一般的に「赤ちゃん言葉」といわれる、「みかん」を「みたん」、「せんせい」を「てんてい」などと発音してしまうような状態。主に幼児期に生じる異常で、誤って身につけてしまったクセや運動機能の未熟さなどから、独特の「音のひずみ」ができてしまいます。
構音障害の治療
構音障害の治療は、医師・歯科医師・言語聴覚士などの専門家が担当することが一般的です。治療法としては、下記の3つに大別されます。
発音補助装置
外傷や手術などで位置がずれた下顎の位置を戻す・発声する際に上顎と舌をくっつきやすくする・鼻漏れを防ぐなど、構音障害をお持ちの方の個々の状態に合わせた装置を装着して、発音の改善を狙う治療法です。
外科的治療
唇・舌・軟口蓋・下顎など、発音に影響を与えている器官の形態を、手術によって発音しやすい状態に整える方法です。医師や歯科医師が執刀します。
構音訓練
上記の治療の後に行われるもので、舌や唇といった発音に関連する器官の運動能力を向上させるための訓練です。言語聴覚士が指導にあたり、正しい発音ができるようにリハビリを行います。
構音障害の方が働きやすい職場環境とは?
構音障害をお持ちの方が就職・転職する場合、どんな環境だと仕事をしやすいのでしょうか。事前にチェックしておきたいポイントをご紹介します。
1. 障害に対する理解や合理的配慮がある
まず、構音障害の特性を理解し、状態に合わせた配慮を行ってくれる企業がよいでしょう。過去に構音障害や聴覚障害など、同様の障害をお持ちの方の採用実績があると、理解度も深いと考えられます。

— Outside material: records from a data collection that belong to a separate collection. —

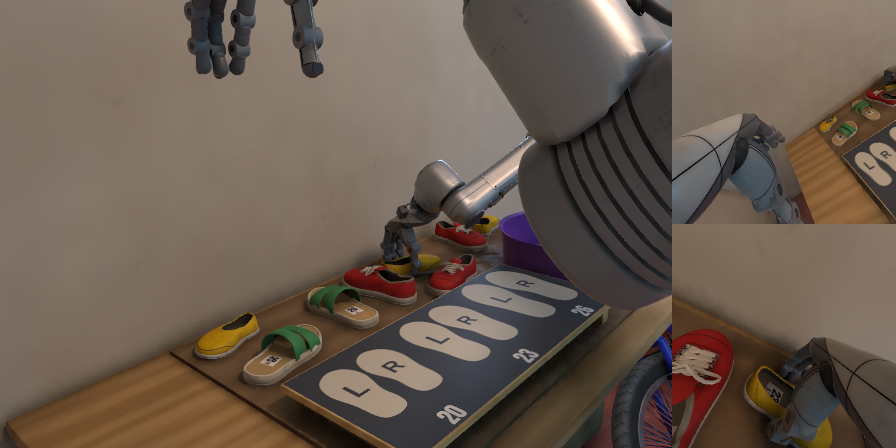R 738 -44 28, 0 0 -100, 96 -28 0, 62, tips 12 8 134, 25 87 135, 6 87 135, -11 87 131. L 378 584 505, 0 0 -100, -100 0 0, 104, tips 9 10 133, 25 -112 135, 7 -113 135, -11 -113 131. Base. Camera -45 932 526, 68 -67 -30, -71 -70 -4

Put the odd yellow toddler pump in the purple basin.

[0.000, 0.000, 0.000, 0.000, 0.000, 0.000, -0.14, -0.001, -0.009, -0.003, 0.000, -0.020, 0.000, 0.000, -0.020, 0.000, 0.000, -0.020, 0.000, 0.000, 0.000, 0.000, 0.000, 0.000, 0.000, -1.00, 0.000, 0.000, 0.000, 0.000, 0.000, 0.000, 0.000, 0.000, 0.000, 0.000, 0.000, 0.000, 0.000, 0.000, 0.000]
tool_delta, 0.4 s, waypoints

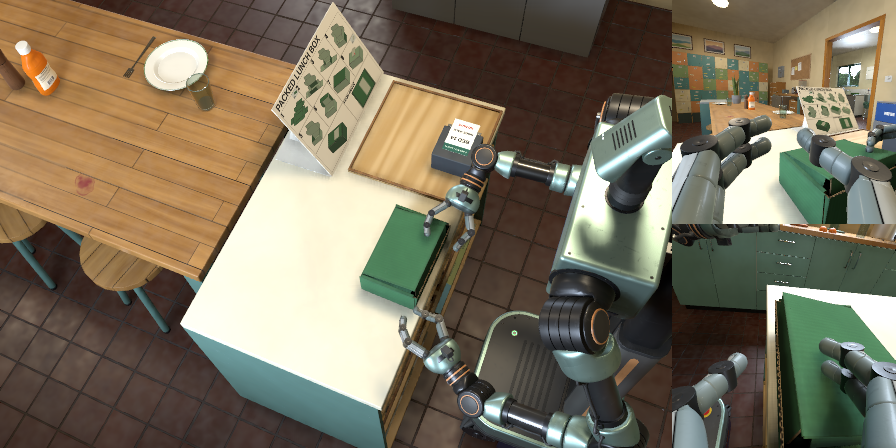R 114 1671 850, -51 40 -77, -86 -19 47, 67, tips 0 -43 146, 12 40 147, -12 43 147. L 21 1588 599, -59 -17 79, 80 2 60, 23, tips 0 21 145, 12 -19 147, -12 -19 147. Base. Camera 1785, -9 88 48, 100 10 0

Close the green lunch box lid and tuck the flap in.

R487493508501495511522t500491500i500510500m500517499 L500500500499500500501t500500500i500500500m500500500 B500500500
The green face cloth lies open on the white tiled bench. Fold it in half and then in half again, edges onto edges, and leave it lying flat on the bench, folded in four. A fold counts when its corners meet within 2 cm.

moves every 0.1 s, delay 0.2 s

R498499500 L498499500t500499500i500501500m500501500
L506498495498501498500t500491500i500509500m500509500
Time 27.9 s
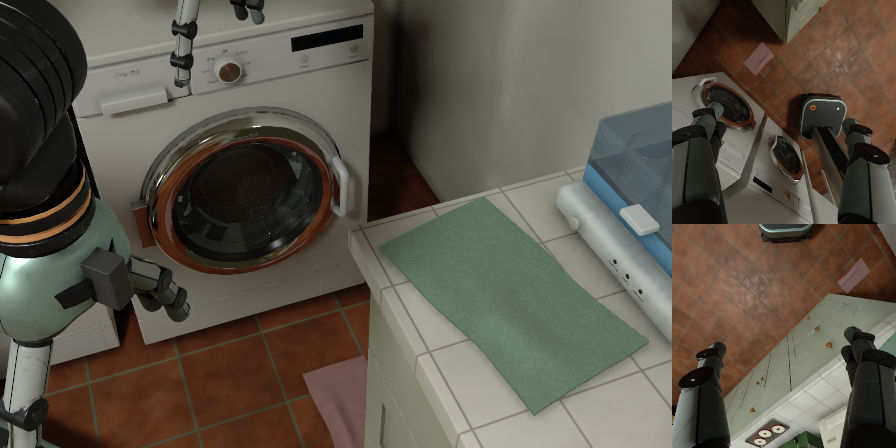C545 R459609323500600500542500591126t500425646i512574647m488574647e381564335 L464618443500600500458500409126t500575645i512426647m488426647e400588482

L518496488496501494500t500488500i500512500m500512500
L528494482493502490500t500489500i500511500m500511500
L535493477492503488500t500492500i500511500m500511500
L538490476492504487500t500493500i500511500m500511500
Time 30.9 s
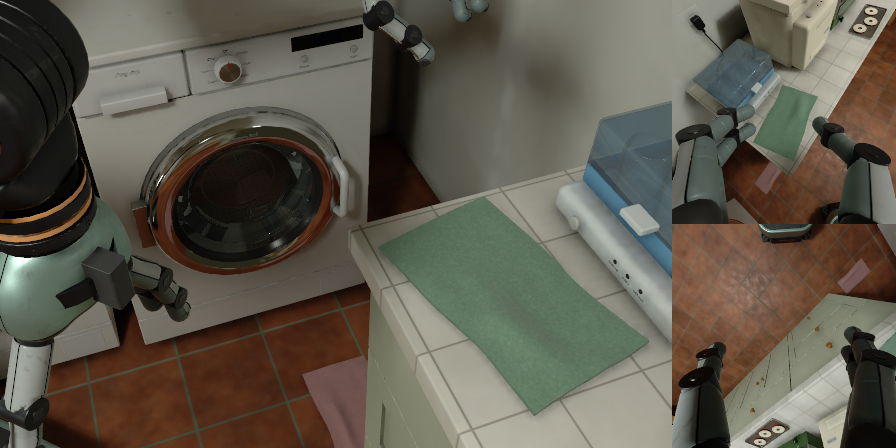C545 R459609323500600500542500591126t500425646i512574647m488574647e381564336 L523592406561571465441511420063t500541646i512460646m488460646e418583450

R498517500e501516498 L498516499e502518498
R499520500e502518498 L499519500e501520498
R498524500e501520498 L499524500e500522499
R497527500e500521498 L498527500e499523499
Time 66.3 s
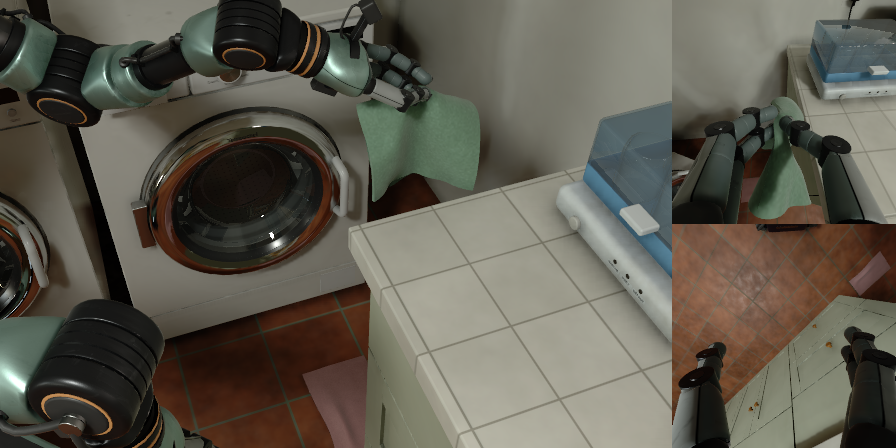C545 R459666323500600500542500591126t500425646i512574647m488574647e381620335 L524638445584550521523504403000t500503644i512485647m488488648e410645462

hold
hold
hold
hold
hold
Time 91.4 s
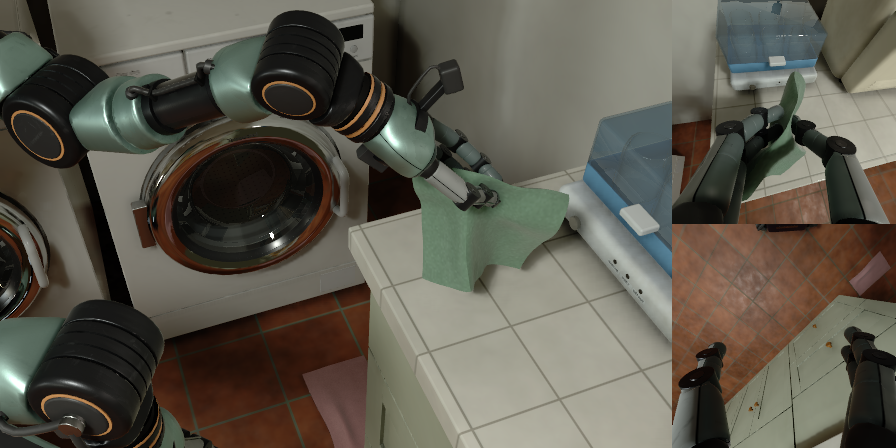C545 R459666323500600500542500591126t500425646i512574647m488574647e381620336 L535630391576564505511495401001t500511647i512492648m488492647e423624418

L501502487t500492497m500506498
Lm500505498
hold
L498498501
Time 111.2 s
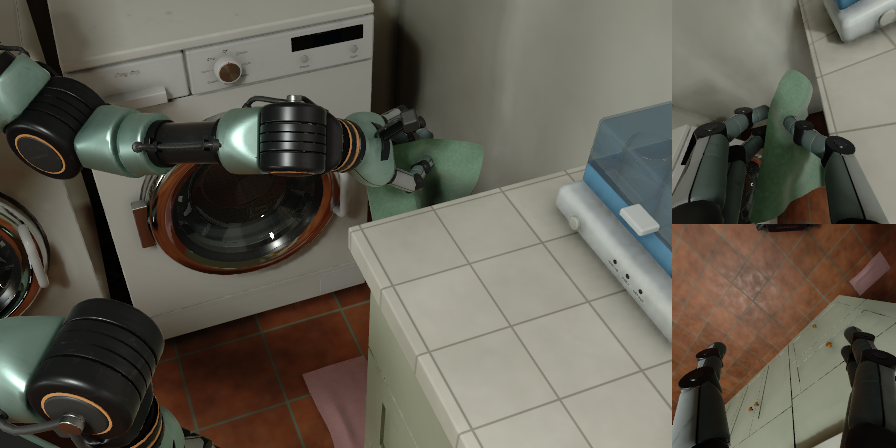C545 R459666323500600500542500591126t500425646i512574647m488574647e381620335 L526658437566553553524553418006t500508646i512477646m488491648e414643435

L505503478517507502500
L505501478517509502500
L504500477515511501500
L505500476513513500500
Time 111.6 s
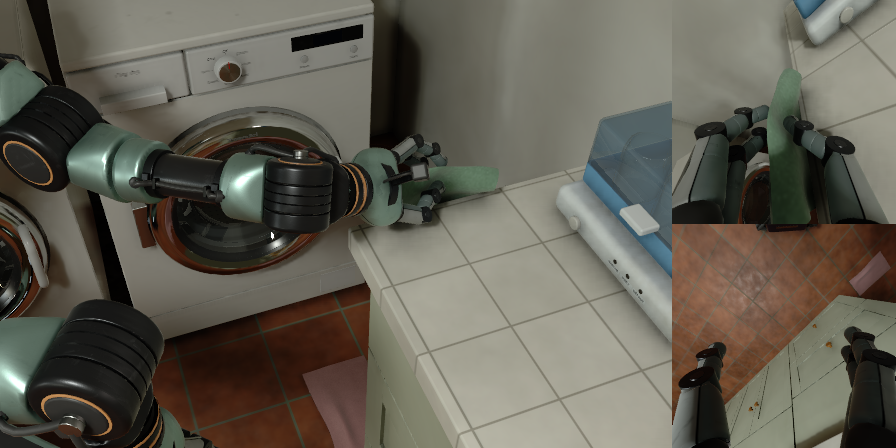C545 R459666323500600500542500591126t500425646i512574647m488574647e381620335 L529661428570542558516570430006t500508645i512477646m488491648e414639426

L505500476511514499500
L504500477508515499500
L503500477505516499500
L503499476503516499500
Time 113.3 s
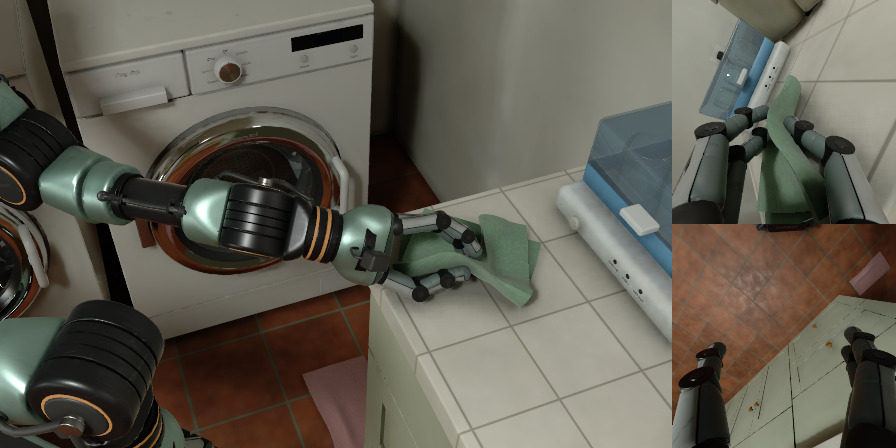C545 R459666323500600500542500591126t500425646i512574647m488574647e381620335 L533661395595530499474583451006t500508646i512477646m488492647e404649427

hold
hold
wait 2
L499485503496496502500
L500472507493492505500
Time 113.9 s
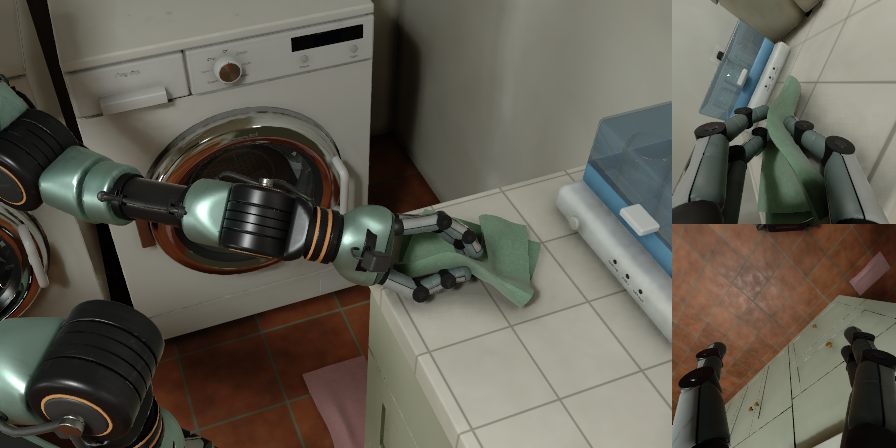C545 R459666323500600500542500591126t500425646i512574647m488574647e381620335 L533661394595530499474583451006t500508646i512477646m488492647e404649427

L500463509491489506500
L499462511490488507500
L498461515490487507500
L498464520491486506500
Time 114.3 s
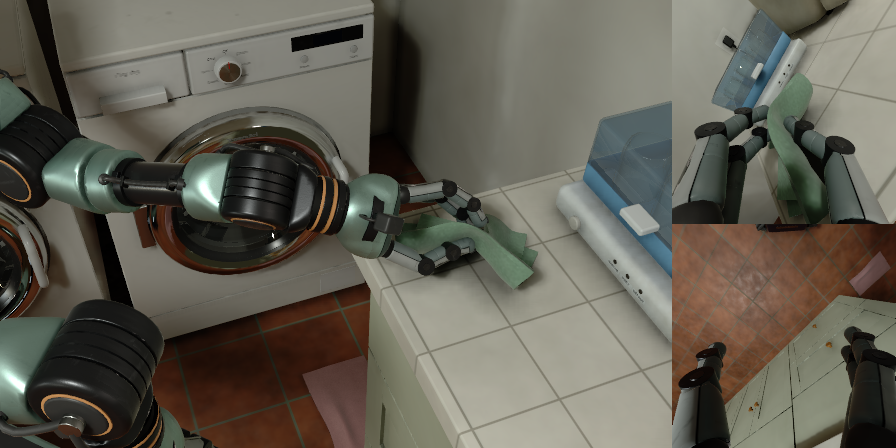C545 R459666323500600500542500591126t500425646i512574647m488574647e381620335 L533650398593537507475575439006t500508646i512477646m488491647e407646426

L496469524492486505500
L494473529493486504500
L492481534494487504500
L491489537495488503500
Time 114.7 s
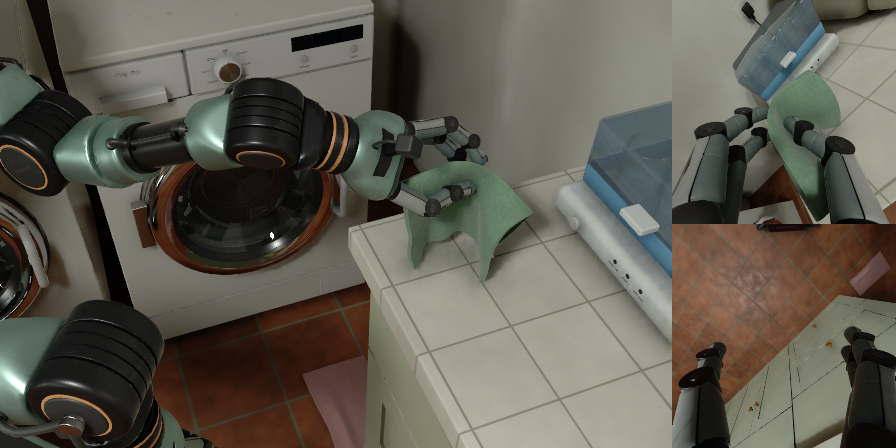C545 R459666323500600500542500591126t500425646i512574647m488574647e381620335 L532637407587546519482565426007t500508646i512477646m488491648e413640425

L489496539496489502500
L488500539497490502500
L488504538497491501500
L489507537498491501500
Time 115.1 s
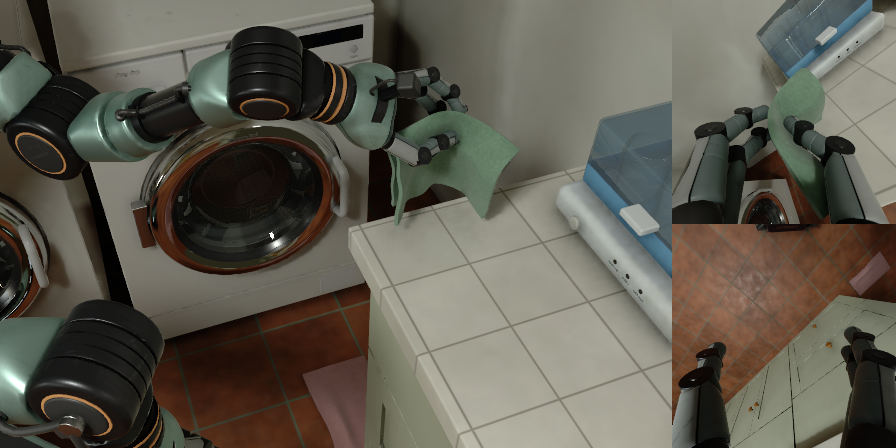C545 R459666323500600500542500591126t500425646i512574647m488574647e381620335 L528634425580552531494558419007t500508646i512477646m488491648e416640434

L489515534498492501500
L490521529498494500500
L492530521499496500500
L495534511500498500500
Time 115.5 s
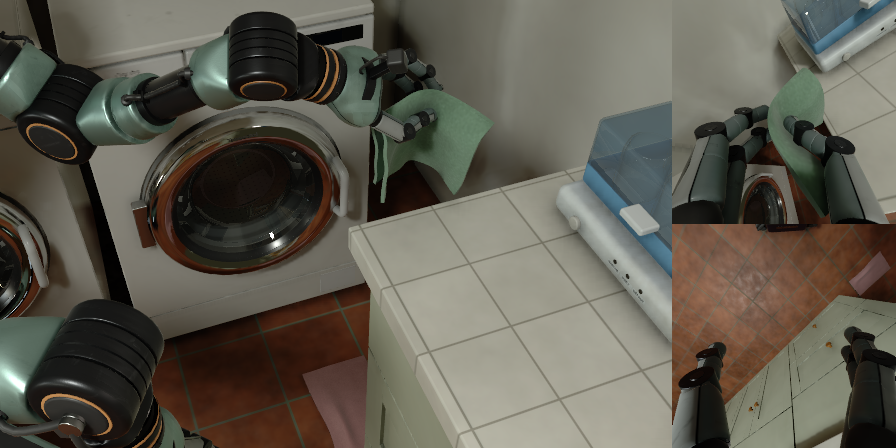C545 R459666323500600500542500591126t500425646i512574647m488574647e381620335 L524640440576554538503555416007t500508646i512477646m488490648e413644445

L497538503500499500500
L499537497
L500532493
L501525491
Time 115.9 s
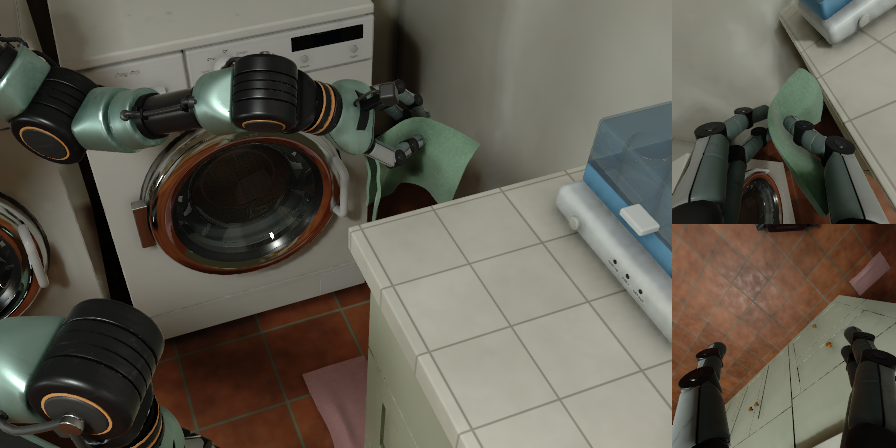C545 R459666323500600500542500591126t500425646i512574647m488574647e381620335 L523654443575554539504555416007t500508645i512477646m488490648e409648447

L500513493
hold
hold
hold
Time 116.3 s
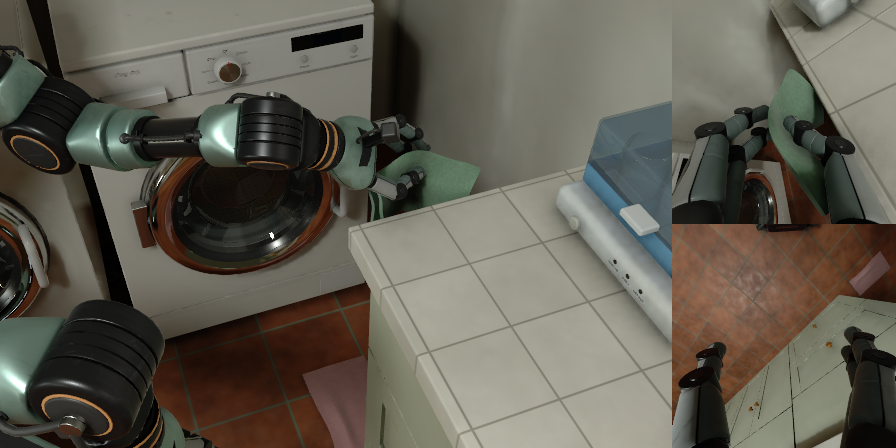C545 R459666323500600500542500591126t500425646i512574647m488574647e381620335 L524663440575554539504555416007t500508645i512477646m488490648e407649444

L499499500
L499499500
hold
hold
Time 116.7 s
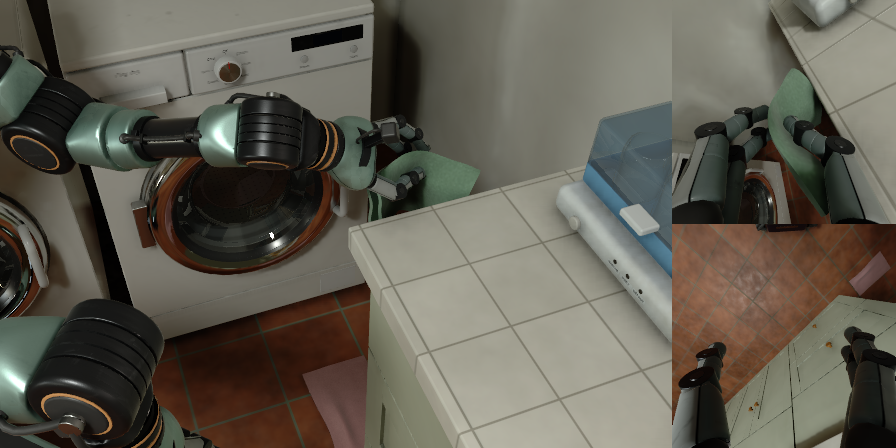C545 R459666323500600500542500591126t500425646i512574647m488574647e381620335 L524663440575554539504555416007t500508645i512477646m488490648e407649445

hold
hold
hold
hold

なお、配慮においては周りの方が過度の負担を負うのではなく、構音障害の方がサポートが必要なときに遠慮なく申し出られるような人間関係ができていることも重要です。
2. 障害の状態に応じたサポートツールが利用できる
物理的なサポート環境もチェックしましょう。文字起こしができるソフトや音声入力アプリ、メールやチャットにて業務上のコミュニケーションが完結するなど、社内で円滑なコミュニケーションが図れるようなツールを使える環境だと仕事がしやすいです。
また、自分の意思を伝えるのに手話を使いたい方の場合は、職場に手話が理解できる同僚や上司がいると心強いのではないでしょうか。
構音障害の方に向いている仕事
つづいて、前章の内容もふまえつつ、構音障害をお持ちの方でも働きやすい職種にはどんなものがあるのかを見ていきましょう。
データ入力・事務
PCへの入力や書類作成、伝票への記入など、データ入力や事務系の仕事は構音障害の方でも就きやすい職種です。あまり人と会話をせずに進められるというメリットがあります。
ITエンジニア
IT系に強い方は、SE(システムエンジニア)やプログラマーなどのITエンジニアを目指してみてはいかがでしょうか。PCを用いてシステムを設計する仕事で、デスクワークがメインになるので構音障害をお持ちの方でも取り組みやすいです。
ご経験のある業務
中途で構音障害を負い、これまでと全く同じ業務ができなくなった場合でも、同じ職種で今のお体でできる範囲の仕事を任せてもらえるケースもあります。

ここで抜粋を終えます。